Wednesday, 29. June 2016
16.10.2013
 
 

Geheime offizielle Aufzeichnungen über 30 Jahre belegen, dass Experten der britischen Regierung trotz Schädigung von Kindern Impfschäden vertuschten, um mehr Impfstoffe zu verkaufen

Redaktion

Dr. Lucija Tomljenovic, eine mutige Ärztin und investigative medizinische Forscherin aus Kanada, veröffentlichte eine außerordentlich wichtige Untersuchung, die auf Grundlage der Auswertung in einem Zeitraum von 30 Jahren angesammelter, teilweise öffentlich nicht zugänglicher Mitschriften und Protokolle von Treffen der Impfausschüsse der britischen Regierung und der angeblich »unabhängigen« medizinischen Experten mit ihren Verbindungen zu Pharmakonzernen deren Vertuschungen und Verfälschungen ans Licht bringt.

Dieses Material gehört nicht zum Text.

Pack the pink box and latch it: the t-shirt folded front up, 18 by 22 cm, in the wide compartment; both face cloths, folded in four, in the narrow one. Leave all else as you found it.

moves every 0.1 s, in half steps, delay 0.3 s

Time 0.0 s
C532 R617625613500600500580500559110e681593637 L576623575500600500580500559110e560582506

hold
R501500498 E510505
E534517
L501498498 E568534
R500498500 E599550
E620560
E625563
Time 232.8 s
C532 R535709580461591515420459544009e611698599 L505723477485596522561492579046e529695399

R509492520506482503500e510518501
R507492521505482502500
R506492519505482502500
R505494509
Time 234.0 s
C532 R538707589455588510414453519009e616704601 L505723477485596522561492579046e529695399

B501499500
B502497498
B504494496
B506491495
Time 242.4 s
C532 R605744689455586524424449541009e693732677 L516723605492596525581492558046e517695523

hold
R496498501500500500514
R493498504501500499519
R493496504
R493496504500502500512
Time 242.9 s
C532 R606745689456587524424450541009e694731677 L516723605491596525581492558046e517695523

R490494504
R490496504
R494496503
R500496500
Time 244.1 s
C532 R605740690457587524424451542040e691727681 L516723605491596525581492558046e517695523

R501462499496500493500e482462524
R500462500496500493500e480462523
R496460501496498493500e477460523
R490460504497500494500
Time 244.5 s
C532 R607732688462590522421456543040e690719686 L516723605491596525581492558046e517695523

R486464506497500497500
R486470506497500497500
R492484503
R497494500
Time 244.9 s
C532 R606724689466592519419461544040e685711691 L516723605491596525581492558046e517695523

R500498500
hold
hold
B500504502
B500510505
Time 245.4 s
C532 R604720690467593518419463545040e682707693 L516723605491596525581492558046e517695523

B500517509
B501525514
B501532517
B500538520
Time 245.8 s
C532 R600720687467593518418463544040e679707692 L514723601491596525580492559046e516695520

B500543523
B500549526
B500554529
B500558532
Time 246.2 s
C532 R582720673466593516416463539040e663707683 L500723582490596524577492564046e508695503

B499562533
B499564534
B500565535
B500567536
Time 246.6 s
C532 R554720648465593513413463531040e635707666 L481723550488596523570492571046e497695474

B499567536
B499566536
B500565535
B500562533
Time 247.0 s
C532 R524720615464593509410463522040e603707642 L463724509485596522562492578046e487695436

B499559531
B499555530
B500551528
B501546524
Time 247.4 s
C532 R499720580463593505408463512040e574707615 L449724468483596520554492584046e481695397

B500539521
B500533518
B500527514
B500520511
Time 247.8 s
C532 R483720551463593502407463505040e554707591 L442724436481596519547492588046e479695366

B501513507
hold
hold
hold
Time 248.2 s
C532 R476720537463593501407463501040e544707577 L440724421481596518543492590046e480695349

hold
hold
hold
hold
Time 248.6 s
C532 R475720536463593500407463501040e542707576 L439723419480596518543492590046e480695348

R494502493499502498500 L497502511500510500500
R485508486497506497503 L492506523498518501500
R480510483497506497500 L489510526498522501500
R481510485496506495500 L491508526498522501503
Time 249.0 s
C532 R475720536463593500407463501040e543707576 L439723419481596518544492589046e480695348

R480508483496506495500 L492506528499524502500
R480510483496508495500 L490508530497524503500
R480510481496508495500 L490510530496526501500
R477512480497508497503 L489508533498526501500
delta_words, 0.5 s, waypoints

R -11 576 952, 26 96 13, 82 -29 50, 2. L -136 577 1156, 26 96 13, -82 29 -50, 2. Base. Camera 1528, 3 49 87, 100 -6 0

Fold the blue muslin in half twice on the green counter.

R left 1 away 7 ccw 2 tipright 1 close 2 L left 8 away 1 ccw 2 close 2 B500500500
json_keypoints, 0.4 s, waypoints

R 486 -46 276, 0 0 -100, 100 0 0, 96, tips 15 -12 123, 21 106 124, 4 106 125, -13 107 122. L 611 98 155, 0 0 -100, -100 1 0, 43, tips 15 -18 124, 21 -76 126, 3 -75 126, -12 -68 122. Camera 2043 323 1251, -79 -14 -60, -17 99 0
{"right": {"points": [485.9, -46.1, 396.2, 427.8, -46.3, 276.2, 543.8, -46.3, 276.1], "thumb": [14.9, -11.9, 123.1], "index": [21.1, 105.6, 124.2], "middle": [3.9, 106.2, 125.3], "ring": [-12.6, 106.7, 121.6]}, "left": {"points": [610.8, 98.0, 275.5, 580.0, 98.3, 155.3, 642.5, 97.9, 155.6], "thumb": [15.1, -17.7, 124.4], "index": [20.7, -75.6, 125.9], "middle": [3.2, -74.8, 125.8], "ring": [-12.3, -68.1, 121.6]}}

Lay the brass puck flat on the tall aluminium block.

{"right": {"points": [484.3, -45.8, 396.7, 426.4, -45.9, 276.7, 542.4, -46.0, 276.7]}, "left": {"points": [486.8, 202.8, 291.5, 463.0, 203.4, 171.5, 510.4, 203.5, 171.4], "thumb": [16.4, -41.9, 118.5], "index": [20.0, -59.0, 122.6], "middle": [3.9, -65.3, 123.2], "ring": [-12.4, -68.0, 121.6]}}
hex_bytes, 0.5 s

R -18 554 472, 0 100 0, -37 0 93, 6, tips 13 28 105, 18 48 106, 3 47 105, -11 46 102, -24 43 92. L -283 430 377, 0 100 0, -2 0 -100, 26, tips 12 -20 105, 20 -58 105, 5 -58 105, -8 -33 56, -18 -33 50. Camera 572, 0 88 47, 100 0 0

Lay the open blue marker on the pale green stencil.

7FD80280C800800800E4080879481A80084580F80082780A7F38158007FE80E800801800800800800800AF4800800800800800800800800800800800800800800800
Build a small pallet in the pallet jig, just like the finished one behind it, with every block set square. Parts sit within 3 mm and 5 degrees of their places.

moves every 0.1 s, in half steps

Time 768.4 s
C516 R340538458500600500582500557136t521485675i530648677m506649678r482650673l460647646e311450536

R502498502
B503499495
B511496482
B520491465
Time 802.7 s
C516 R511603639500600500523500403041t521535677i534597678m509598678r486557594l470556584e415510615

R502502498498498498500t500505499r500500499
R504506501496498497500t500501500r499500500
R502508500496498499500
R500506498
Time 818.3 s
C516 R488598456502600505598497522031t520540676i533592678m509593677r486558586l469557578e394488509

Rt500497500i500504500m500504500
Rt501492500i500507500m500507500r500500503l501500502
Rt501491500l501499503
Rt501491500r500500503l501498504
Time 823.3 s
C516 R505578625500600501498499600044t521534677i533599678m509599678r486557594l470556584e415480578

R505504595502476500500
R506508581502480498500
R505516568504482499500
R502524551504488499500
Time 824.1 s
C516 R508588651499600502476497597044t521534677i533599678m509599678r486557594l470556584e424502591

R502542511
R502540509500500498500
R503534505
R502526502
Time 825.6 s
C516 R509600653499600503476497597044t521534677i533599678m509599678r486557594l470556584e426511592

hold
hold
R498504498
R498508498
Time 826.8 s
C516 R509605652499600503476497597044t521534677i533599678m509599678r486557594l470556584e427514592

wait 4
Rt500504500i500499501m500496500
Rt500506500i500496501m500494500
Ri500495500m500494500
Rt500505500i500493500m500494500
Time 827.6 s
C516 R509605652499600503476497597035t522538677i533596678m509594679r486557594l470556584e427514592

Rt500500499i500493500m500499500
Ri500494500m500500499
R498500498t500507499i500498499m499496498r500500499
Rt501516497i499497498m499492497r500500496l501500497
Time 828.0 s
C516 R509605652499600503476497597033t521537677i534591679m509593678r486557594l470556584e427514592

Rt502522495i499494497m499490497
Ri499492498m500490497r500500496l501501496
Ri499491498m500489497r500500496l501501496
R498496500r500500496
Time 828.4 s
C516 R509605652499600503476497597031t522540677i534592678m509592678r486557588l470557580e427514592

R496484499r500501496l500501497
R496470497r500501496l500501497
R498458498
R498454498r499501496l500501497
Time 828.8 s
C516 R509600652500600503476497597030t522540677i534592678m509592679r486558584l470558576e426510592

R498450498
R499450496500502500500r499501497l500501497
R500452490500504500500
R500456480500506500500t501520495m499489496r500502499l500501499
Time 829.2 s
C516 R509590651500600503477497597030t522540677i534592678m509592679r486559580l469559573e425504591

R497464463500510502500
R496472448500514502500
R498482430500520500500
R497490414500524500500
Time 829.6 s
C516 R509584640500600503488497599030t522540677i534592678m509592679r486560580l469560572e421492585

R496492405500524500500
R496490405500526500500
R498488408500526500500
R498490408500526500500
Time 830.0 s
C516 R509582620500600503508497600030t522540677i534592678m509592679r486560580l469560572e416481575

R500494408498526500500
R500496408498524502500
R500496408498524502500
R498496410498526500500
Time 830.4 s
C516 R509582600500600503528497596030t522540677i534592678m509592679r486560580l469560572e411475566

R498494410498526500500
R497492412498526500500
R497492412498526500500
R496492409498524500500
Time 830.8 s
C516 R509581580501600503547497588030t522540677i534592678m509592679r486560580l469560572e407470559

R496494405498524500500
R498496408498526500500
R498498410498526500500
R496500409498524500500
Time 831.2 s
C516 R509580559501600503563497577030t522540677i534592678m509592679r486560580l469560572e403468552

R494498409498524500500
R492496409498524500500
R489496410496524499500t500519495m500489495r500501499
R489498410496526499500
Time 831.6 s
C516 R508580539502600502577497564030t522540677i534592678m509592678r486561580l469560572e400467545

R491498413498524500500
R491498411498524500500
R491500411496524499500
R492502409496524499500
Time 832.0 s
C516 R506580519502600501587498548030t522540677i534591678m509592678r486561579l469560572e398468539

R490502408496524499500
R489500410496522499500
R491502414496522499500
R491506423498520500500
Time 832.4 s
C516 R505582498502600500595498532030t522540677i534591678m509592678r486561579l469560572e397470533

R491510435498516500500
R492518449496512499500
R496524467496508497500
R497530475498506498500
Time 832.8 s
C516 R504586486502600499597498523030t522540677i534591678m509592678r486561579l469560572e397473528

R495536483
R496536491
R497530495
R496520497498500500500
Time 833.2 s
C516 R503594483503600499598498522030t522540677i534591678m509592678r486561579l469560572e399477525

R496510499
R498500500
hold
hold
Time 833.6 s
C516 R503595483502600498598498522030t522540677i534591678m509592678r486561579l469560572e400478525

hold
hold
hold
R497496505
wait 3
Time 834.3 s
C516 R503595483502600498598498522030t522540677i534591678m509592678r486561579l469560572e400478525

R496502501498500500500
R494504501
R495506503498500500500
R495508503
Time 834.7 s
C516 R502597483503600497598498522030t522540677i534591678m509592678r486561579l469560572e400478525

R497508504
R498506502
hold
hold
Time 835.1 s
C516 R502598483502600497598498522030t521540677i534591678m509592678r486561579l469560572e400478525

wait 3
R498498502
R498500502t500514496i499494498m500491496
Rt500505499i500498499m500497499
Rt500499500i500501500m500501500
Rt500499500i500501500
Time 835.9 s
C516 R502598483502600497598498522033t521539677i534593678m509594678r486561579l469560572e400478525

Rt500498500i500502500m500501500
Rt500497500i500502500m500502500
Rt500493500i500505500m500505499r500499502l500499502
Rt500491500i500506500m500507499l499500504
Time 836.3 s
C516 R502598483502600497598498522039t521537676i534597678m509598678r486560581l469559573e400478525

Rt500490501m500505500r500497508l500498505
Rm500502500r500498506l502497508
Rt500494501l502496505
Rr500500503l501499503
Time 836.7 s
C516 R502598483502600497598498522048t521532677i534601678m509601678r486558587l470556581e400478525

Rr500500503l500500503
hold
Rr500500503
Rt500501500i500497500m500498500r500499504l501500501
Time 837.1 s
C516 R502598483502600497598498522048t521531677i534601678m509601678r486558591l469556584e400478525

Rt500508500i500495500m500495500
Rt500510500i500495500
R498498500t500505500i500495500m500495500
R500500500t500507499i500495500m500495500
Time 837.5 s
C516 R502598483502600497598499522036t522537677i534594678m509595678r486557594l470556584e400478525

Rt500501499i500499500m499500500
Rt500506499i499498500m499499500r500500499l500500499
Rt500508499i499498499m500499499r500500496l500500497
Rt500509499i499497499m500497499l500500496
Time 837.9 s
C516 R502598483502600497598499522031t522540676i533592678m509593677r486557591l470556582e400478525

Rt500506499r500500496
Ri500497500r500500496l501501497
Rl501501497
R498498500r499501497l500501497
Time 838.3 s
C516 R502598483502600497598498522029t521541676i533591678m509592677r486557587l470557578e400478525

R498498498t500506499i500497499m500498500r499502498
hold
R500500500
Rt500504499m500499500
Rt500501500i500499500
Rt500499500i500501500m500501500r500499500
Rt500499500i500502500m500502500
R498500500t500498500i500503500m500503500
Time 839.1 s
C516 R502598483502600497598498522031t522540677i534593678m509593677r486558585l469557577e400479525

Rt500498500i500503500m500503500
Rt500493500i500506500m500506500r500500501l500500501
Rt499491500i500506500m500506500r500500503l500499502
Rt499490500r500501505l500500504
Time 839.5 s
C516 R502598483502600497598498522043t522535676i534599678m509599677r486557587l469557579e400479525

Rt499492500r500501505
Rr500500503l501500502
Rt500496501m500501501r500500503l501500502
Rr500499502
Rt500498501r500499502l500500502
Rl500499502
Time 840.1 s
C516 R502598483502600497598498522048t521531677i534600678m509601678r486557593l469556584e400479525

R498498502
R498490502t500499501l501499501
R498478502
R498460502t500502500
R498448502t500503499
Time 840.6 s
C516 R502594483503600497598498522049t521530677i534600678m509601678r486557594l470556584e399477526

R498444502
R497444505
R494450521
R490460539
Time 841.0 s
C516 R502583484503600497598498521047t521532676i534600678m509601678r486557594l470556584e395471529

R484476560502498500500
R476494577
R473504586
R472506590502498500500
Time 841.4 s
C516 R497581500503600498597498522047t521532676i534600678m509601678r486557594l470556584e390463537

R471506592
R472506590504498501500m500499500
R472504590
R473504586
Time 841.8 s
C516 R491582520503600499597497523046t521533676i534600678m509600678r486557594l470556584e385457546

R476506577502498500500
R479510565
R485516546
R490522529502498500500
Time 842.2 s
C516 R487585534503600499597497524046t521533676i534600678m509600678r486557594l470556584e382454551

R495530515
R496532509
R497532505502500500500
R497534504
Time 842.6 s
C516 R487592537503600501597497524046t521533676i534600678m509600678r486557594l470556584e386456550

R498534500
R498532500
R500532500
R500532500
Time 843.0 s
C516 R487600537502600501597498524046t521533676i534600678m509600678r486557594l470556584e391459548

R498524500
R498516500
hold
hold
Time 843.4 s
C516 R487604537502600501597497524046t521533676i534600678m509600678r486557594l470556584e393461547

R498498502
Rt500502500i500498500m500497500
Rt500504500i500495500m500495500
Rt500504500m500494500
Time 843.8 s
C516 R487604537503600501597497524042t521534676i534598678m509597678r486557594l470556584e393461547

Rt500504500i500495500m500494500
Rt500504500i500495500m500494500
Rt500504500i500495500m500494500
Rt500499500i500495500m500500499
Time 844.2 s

Wenn Sie eine Vorstellung davon erhalten wollen, wer für den Zustand Ihres Kindes nach einer schädlichen Nebenwirkung eines Impfstoffs verantwortlich ist, sollten Sie diese Studie unbedingt lesen. Und dann muss man sich die Frage stellen: Wenn diese Leute in diesen Ausschüssen

aufrichtig sind und ehrenwert im Interesse britischer Kinder handeln, wie war dann dies alles in den letzten 30 Jahren möglich?

 

Vieles war zwar schon bekannt, aber konnte bisher noch nicht bewiesen werden. Geben Sie diese Informationen weiter, damit auch andere verstehen, was hinter den verschlossenen Türen der Gesundheitsausschüsse in Großbritannien vor sich geht.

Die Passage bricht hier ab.